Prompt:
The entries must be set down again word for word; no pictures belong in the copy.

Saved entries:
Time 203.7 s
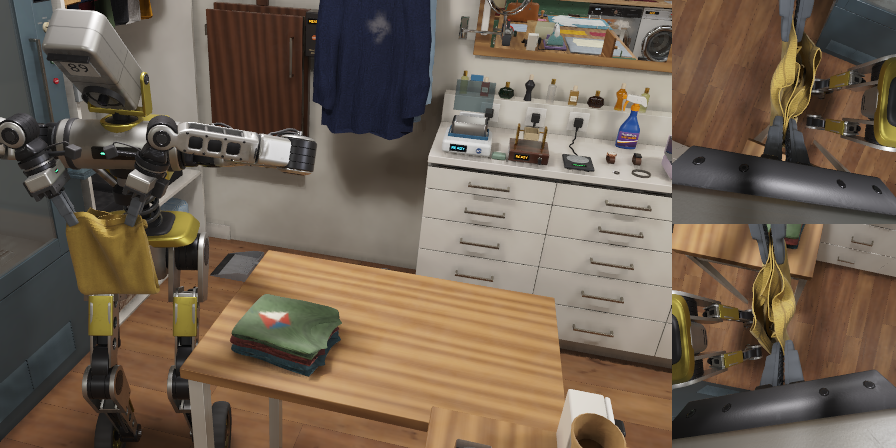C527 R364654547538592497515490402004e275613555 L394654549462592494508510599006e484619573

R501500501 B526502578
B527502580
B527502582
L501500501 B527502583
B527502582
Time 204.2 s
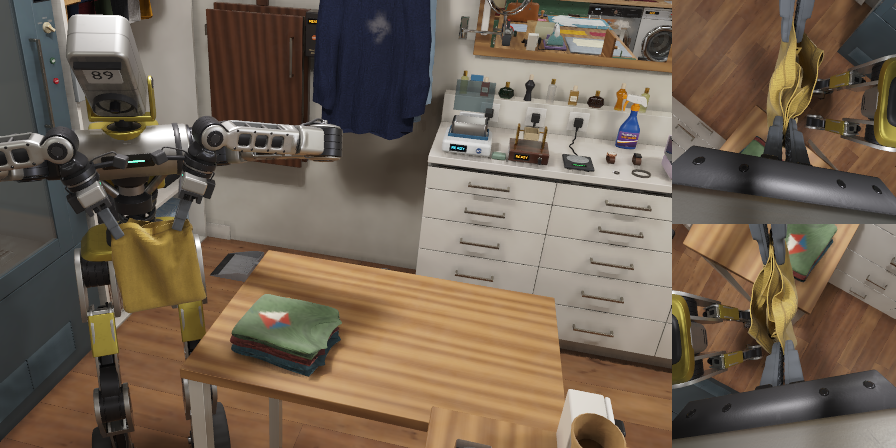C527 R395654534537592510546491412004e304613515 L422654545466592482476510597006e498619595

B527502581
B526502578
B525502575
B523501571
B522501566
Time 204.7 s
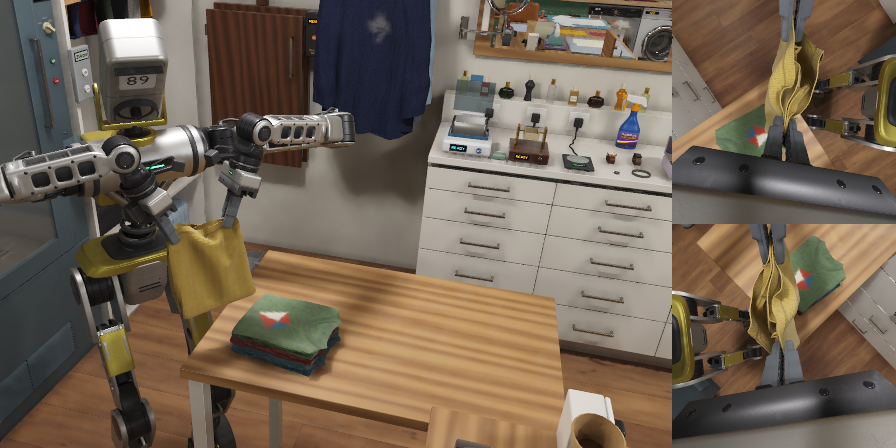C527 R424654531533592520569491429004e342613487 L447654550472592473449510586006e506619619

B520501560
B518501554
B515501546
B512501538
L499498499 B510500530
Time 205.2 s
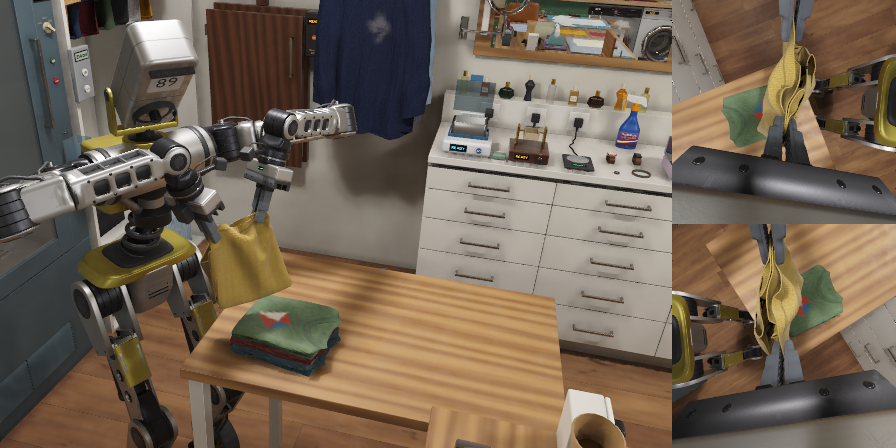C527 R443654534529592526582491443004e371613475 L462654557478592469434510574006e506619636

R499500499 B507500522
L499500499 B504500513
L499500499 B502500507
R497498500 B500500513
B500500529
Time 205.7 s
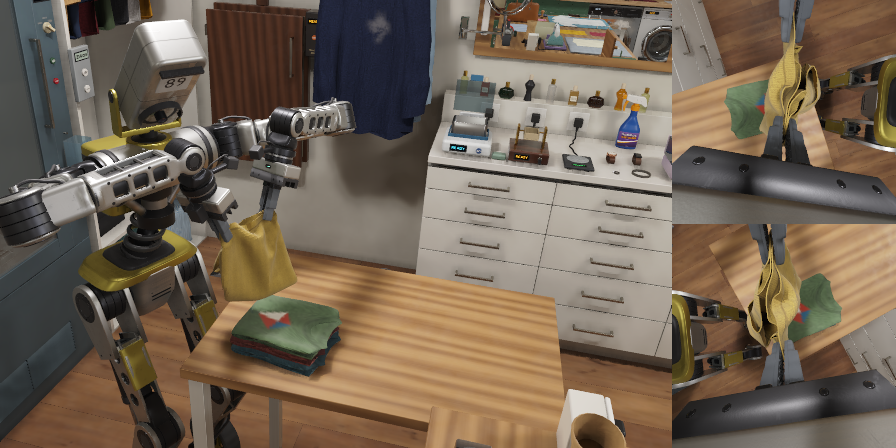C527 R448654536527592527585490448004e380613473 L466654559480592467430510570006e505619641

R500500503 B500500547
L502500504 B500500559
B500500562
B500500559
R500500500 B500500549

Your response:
Time 203.7 s
C527 R364654547538592497515490402004e275613555 L394654549462592494508510599006e484619573

R501500501 B526502578
B527502580
B527502582
L501500501 B527502583
B527502582
Time 204.2 s
C527 R395654534537592510546491412004e304613515 L422654545466592482476510597006e498619595

B527502581
B526502578
B525502575
B523501571
B522501566
Time 204.7 s
C527 R424654531533592520569491429004e342613487 L447654550472592473449510586006e506619619

B520501560
B518501554
B515501546
B512501538
L499498499 B510500530
Time 205.2 s
C527 R443654534529592526582491443004e371613475 L462654557478592469434510574006e506619636

R499500499 B507500522
L499500499 B504500513
L499500499 B502500507
R497498500 B500500513
B500500529
Time 205.7 s
C527 R448654536527592527585490448004e380613473 L466654559480592467430510570006e505619641

R500500503 B500500547
L502500504 B500500559
B500500562
B500500559
R500500500 B500500549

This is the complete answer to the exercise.